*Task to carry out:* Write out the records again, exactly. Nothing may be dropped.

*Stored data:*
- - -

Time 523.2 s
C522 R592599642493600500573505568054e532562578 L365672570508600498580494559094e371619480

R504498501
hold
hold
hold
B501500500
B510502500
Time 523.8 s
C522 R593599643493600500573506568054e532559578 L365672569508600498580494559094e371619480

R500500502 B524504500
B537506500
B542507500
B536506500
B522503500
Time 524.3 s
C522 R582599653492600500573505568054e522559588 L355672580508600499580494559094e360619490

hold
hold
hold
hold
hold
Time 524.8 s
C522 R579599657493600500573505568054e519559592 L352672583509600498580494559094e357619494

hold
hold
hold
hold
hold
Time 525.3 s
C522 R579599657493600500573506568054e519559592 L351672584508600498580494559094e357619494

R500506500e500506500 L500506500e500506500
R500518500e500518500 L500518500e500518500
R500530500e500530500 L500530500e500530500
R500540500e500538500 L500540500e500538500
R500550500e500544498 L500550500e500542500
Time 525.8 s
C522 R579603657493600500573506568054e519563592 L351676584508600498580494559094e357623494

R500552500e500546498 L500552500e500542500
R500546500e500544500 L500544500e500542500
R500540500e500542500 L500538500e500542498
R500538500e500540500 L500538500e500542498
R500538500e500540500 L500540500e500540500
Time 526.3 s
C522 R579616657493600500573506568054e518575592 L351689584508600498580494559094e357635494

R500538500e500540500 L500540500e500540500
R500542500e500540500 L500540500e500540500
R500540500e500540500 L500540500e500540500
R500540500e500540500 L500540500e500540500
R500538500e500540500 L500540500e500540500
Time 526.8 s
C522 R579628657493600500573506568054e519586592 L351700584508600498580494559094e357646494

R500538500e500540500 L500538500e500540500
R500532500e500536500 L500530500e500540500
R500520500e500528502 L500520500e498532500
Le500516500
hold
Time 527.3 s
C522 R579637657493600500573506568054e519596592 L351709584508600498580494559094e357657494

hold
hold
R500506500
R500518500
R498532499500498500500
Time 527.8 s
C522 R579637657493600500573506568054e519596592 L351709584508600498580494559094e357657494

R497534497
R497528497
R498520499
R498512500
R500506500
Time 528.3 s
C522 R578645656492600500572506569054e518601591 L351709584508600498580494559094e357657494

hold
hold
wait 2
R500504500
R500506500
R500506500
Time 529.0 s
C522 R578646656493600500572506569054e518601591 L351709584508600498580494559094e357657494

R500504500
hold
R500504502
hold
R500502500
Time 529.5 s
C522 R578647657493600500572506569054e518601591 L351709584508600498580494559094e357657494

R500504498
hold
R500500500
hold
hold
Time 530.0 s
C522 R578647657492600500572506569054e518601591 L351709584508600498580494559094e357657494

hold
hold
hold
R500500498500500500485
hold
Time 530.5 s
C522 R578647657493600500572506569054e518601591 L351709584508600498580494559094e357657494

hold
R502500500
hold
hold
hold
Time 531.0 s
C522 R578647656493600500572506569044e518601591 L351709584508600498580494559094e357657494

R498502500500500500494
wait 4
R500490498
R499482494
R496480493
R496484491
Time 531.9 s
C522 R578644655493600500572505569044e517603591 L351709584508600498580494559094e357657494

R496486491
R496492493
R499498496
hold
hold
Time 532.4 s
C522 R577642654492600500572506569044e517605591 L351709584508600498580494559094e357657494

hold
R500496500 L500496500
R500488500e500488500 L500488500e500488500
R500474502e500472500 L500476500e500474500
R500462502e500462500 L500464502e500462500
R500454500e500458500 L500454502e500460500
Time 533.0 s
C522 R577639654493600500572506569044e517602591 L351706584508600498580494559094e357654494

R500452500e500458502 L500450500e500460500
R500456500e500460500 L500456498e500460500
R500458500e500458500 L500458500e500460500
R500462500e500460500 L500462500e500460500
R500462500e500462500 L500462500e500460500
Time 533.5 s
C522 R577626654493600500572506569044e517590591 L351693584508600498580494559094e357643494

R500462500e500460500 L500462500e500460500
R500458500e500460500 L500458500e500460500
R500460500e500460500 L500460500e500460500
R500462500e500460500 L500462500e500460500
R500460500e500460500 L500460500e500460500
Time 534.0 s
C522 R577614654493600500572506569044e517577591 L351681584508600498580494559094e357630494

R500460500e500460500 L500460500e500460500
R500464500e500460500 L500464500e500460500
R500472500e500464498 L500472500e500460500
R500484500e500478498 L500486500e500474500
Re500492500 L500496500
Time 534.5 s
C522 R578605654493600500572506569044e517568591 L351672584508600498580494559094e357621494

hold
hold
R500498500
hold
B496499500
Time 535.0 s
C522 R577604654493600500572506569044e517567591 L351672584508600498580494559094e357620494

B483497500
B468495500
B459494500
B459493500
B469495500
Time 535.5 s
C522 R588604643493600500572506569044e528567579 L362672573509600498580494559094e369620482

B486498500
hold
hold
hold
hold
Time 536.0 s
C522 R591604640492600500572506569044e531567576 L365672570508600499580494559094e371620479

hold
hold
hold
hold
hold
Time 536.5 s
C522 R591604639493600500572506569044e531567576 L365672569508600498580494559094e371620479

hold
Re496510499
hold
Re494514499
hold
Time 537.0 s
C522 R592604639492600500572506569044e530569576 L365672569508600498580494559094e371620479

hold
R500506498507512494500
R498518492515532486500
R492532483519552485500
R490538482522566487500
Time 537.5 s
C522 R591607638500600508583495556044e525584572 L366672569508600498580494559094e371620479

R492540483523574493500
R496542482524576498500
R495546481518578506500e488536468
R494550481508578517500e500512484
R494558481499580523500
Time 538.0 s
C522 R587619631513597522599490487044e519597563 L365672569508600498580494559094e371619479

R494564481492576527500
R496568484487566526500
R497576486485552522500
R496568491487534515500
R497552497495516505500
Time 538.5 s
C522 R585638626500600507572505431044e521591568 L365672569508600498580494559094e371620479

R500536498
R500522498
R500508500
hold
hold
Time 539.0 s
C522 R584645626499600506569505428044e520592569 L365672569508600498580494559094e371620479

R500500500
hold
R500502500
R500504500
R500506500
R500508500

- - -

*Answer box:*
Time 523.2 s
C522 R592599642493600500573505568054e532562578 L365672570508600498580494559094e371619480

R504498501
hold
hold
hold
B501500500
B510502500
Time 523.8 s
C522 R593599643493600500573506568054e532559578 L365672569508600498580494559094e371619480

R500500502 B524504500
B537506500
B542507500
B536506500
B522503500
Time 524.3 s
C522 R582599653492600500573505568054e522559588 L355672580508600499580494559094e360619490

hold
hold
hold
hold
hold
Time 524.8 s
C522 R579599657493600500573505568054e519559592 L352672583509600498580494559094e357619494

hold
hold
hold
hold
hold
Time 525.3 s
C522 R579599657493600500573506568054e519559592 L351672584508600498580494559094e357619494

R500506500e500506500 L500506500e500506500
R500518500e500518500 L500518500e500518500
R500530500e500530500 L500530500e500530500
R500540500e500538500 L500540500e500538500
R500550500e500544498 L500550500e500542500
Time 525.8 s
C522 R579603657493600500573506568054e519563592 L351676584508600498580494559094e357623494

R500552500e500546498 L500552500e500542500
R500546500e500544500 L500544500e500542500
R500540500e500542500 L500538500e500542498
R500538500e500540500 L500538500e500542498
R500538500e500540500 L500540500e500540500
Time 526.3 s
C522 R579616657493600500573506568054e518575592 L351689584508600498580494559094e357635494

R500538500e500540500 L500540500e500540500
R500542500e500540500 L500540500e500540500
R500540500e500540500 L500540500e500540500
R500540500e500540500 L500540500e500540500
R500538500e500540500 L500540500e500540500
Time 526.8 s
C522 R579628657493600500573506568054e519586592 L351700584508600498580494559094e357646494

R500538500e500540500 L500538500e500540500
R500532500e500536500 L500530500e500540500
R500520500e500528502 L500520500e498532500
Le500516500
hold
Time 527.3 s
C522 R579637657493600500573506568054e519596592 L351709584508600498580494559094e357657494

hold
hold
R500506500
R500518500
R498532499500498500500
Time 527.8 s
C522 R579637657493600500573506568054e519596592 L351709584508600498580494559094e357657494

R497534497
R497528497
R498520499
R498512500
R500506500
Time 528.3 s
C522 R578645656492600500572506569054e518601591 L351709584508600498580494559094e357657494

hold
hold
wait 2
R500504500
R500506500
R500506500
Time 529.0 s
C522 R578646656493600500572506569054e518601591 L351709584508600498580494559094e357657494

R500504500
hold
R500504502
hold
R500502500
Time 529.5 s
C522 R578647657493600500572506569054e518601591 L351709584508600498580494559094e357657494

R500504498
hold
R500500500
hold
hold
Time 530.0 s
C522 R578647657492600500572506569054e518601591 L351709584508600498580494559094e357657494

hold
hold
hold
R500500498500500500485
hold
Time 530.5 s
C522 R578647657493600500572506569054e518601591 L351709584508600498580494559094e357657494

hold
R502500500
hold
hold
hold
Time 531.0 s
C522 R578647656493600500572506569044e518601591 L351709584508600498580494559094e357657494

R498502500500500500494
wait 4
R500490498
R499482494
R496480493
R496484491
Time 531.9 s
C522 R578644655493600500572505569044e517603591 L351709584508600498580494559094e357657494

R496486491
R496492493
R499498496
hold
hold
Time 532.4 s
C522 R577642654492600500572506569044e517605591 L351709584508600498580494559094e357657494

hold
R500496500 L500496500
R500488500e500488500 L500488500e500488500
R500474502e500472500 L500476500e500474500
R500462502e500462500 L500464502e500462500
R500454500e500458500 L500454502e500460500
Time 533.0 s
C522 R577639654493600500572506569044e517602591 L351706584508600498580494559094e357654494

R500452500e500458502 L500450500e500460500
R500456500e500460500 L500456498e500460500
R500458500e500458500 L500458500e500460500
R500462500e500460500 L500462500e500460500
R500462500e500462500 L500462500e500460500
Time 533.5 s
C522 R577626654493600500572506569044e517590591 L351693584508600498580494559094e357643494

R500462500e500460500 L500462500e500460500
R500458500e500460500 L500458500e500460500
R500460500e500460500 L500460500e500460500
R500462500e500460500 L500462500e500460500
R500460500e500460500 L500460500e500460500
Time 534.0 s
C522 R577614654493600500572506569044e517577591 L351681584508600498580494559094e357630494

R500460500e500460500 L500460500e500460500
R500464500e500460500 L500464500e500460500
R500472500e500464498 L500472500e500460500
R500484500e500478498 L500486500e500474500
Re500492500 L500496500
Time 534.5 s
C522 R578605654493600500572506569044e517568591 L351672584508600498580494559094e357621494

hold
hold
R500498500
hold
B496499500
Time 535.0 s
C522 R577604654493600500572506569044e517567591 L351672584508600498580494559094e357620494

B483497500
B468495500
B459494500
B459493500
B469495500
Time 535.5 s
C522 R588604643493600500572506569044e528567579 L362672573509600498580494559094e369620482

B486498500
hold
hold
hold
hold
Time 536.0 s
C522 R591604640492600500572506569044e531567576 L365672570508600499580494559094e371620479

hold
hold
hold
hold
hold
Time 536.5 s
C522 R591604639493600500572506569044e531567576 L365672569508600498580494559094e371620479

hold
Re496510499
hold
Re494514499
hold
Time 537.0 s
C522 R592604639492600500572506569044e530569576 L365672569508600498580494559094e371620479

hold
R500506498507512494500
R498518492515532486500
R492532483519552485500
R490538482522566487500
Time 537.5 s
C522 R591607638500600508583495556044e525584572 L366672569508600498580494559094e371620479

R492540483523574493500
R496542482524576498500
R495546481518578506500e488536468
R494550481508578517500e500512484
R494558481499580523500
Time 538.0 s
C522 R587619631513597522599490487044e519597563 L365672569508600498580494559094e371619479

R494564481492576527500
R496568484487566526500
R497576486485552522500
R496568491487534515500
R497552497495516505500
Time 538.5 s
C522 R585638626500600507572505431044e521591568 L365672569508600498580494559094e371620479

R500536498
R500522498
R500508500
hold
hold
Time 539.0 s
C522 R584645626499600506569505428044e520592569 L365672569508600498580494559094e371620479

R500500500
hold
R500502500
R500504500
R500506500
R500508500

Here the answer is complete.